This is an essay that I wrote in 2001 when I was finishing up playing the game Ultima Online on a regular basis. It originally appeared in the editorial section of Stratics and was also picked up a few other places as well. When I play games I use the screen name Sie Ming which was the middle name of my high school friend Tony Yeun.
A few years ago we found out that it was footnoted in a book by Richard Bartle.
If you find this interesting, you might also like the follow-up article: I want to forge swords.
I want to bake bread. [a letter to game developers]
By Sie Ming
I’m an under served part of the Massively Multi-player Online Game (MMOG) player-base. I’m not a large part, and you’d be a fool to base your whole game around me. But I think I’d make a welcome addition to your bottom line. Evidence suggests that I don’t cost a lot to support and that I tend to stick around when I find a game that I like. I also add to your game in other, less tangible, ways. You’ll have to decide what those intangibles are worth.

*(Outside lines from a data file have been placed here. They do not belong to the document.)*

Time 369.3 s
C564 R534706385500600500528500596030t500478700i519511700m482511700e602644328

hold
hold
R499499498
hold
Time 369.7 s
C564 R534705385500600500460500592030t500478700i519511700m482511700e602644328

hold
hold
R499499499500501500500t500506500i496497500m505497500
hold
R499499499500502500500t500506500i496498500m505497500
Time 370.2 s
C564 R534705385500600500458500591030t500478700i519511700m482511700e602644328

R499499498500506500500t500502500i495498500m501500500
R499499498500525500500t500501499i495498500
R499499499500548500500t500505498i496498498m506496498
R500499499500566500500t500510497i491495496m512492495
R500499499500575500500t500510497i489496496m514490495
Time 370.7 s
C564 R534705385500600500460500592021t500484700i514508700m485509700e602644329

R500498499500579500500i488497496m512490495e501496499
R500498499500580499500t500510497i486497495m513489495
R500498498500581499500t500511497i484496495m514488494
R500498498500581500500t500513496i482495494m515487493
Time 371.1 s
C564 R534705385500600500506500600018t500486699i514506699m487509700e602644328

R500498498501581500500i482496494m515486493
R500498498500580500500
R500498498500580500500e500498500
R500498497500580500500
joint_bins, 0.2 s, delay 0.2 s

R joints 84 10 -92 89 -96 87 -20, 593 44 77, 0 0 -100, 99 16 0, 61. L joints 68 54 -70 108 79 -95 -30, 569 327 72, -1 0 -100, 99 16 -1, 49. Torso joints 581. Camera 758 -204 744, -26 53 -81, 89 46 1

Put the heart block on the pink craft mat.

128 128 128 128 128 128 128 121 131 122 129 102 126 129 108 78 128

I’m also a fairly untapped market. It’s been a few years since a game has come out that even attempted to attract me. Many of my members have never played a MMOG. We like simulations that deal with people: SimCity, Railroad Tycoon, Capitalist Pig, The Sims. The type of game where we’re “making a name for ourselves” without a lot of violence. Most of us don’t even know there are games like that with other real people playing. When many of these potential players of your game hear “multi-player” they think Quake. Show us that there’s more available.
Some game developers have even told me that I’m not welcome in their game:
Shadowbane: “We don’t play games to bake bread, we play them to crush!”
Legends of Kesmai: “Tired of making furniture? Want some real monsters to fight?”
That’s fine. In fact, I appreciate knowing ahead of time that there won’t really be much in your game of interest to me. It’s certainly better than being lead to believe that there will be something and then being disappointed. It’s better for these developers as well, because it keeps me from spreading disparaging reviews of their game.
Because of Shadowbane’s ad we rally around “baking” as our catchphrase. I’ve also called myself by the more generic –and more accurate– term: “crafter”. You see, it’s not just bread I want to bake. I also want to bake armor and dresses, phasers and chairs, scrolls and steam engines, swords and plow-shears, blasters and potion. I want to bake bread and anything else that you think is relevant for me to bake in your game.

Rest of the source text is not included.